How Often Should I Perform Moist Heat Therapy on My Dog?
Depending on your dog’s circumstances, the frequency you’ll want to use moist heat therapy (and for how long) can vary:
- Typically, moist heat therapy can be repeated every 6 to 8 hours.
- For dogs recovering from a surgery or injury, the frequency will vary depending on how far along they are in the healing process. To get a detailed week-by-week plan for your dog’s recovery from joint surgery, including heat and cold therapy, at-home exercises, and more, browse our free Home Rehab Guides for Pet Owners here.
DIY Heating Pad
While several heating pad options for moist heat are available at your local pharmacy, you can very easily make one with things you likely already have around the house:
- Fill a cotton tube sock or knee-length sock with four cups of rice or whole corn (note: avoid popping corn!)
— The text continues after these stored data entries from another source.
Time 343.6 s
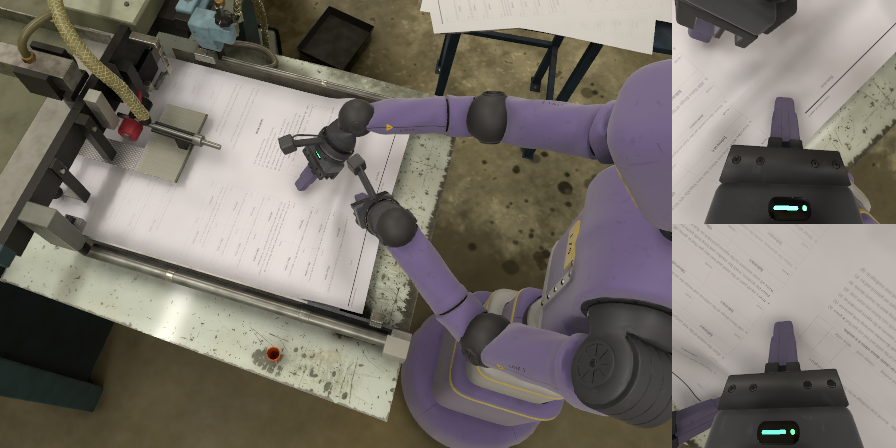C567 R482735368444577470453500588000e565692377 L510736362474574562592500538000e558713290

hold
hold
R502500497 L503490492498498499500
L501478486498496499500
- Tie a knot at the open end of the sock, or stitch it closed.
- Microwave it for about one minute (maybe slightly shorter or longer to reach the desired temperature, depending on your microwave)
Voilá! There you have it – everything you need to know about helping your dog’s joints using heat alone. As I mentioned, moist heat therapy is one of the easiest, cheapest, and most effective treatments in veterinary medicine, yet one of the most underutilized. By taking the initiative to get educated by reading this article, you’ve done both yourself and your dog a huge favor.